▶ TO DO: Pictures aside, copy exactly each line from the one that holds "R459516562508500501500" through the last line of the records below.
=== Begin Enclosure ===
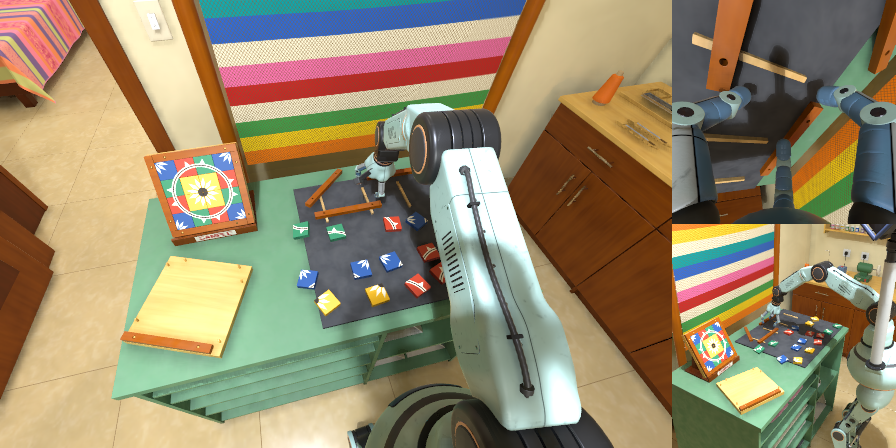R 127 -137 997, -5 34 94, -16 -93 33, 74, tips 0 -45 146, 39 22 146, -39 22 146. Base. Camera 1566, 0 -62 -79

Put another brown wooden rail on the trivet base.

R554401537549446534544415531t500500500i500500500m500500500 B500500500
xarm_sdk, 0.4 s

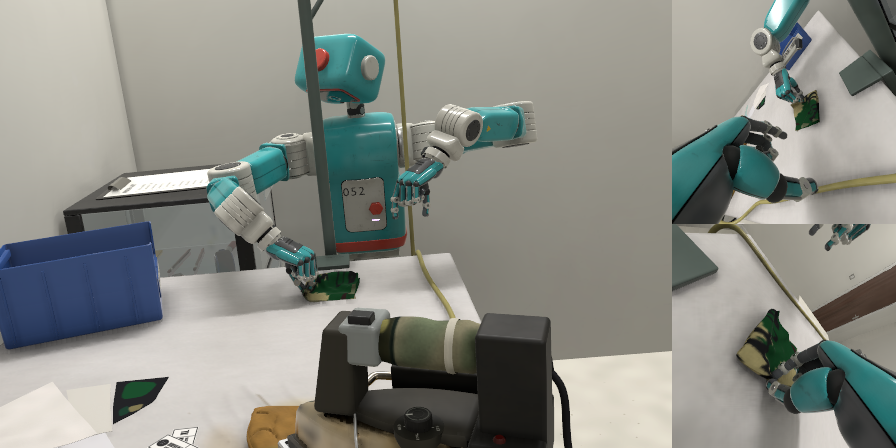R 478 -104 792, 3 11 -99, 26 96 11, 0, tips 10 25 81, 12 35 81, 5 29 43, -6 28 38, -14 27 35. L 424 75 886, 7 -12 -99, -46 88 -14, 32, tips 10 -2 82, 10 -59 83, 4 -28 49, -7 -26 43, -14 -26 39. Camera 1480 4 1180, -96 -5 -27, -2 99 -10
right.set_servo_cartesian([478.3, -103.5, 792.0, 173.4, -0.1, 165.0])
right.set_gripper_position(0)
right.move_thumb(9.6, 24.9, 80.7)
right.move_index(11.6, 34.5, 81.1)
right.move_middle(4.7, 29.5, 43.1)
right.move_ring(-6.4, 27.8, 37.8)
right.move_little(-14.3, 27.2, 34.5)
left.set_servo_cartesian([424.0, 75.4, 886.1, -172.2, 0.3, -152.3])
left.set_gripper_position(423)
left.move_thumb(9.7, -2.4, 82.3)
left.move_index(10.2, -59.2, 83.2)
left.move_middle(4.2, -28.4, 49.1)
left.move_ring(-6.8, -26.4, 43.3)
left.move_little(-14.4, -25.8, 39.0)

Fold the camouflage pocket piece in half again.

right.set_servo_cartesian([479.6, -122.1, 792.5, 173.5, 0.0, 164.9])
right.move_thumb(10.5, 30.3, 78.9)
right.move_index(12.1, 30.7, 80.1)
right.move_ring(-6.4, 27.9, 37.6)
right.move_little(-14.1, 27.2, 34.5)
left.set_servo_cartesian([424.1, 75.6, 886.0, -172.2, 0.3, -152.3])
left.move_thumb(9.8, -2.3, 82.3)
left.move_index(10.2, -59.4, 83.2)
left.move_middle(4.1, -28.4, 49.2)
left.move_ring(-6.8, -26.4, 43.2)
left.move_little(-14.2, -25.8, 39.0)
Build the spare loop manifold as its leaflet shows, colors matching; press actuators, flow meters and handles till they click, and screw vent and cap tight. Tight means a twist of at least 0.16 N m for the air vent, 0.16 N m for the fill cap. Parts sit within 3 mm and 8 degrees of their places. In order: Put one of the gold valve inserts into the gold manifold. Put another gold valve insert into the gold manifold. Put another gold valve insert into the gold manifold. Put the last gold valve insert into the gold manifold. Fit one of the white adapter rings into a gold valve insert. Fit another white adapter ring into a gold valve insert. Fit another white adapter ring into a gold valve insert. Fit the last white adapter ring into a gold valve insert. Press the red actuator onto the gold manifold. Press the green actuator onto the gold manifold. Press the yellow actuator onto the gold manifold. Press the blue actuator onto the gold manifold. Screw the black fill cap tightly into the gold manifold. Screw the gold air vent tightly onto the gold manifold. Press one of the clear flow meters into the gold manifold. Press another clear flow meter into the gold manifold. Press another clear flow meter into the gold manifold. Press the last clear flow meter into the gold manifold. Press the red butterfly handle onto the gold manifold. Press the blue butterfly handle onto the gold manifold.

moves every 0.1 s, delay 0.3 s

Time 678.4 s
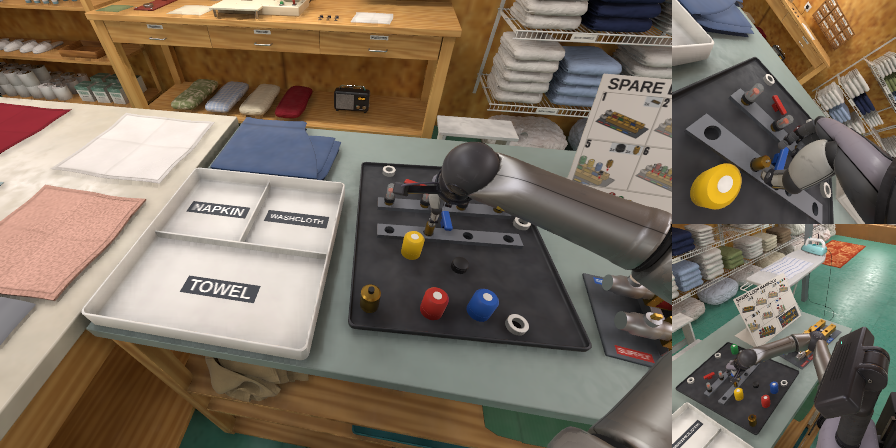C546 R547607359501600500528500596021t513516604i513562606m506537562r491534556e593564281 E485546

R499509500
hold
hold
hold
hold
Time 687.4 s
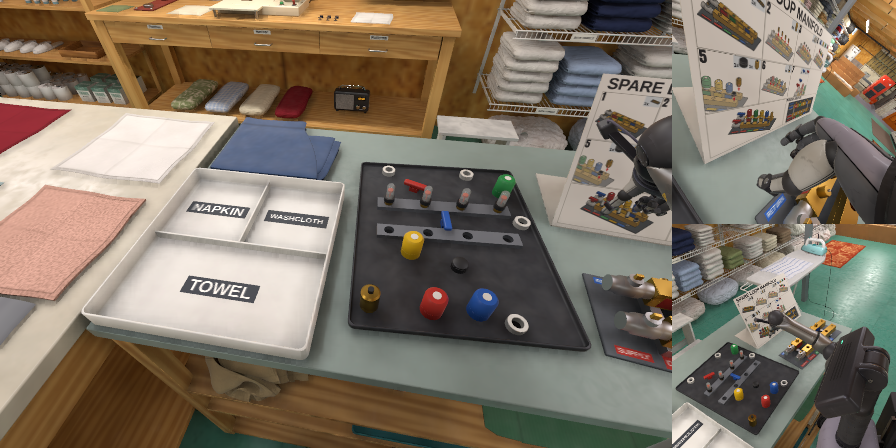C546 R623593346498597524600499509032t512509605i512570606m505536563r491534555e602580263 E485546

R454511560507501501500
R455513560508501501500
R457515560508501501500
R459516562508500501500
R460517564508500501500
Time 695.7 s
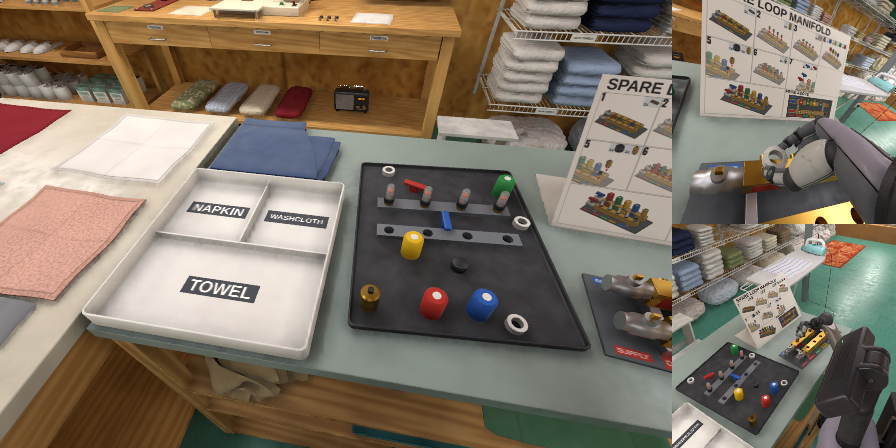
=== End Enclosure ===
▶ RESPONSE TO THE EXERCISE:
R459516562508500501500
R460517564508500501500
Time 695.7 s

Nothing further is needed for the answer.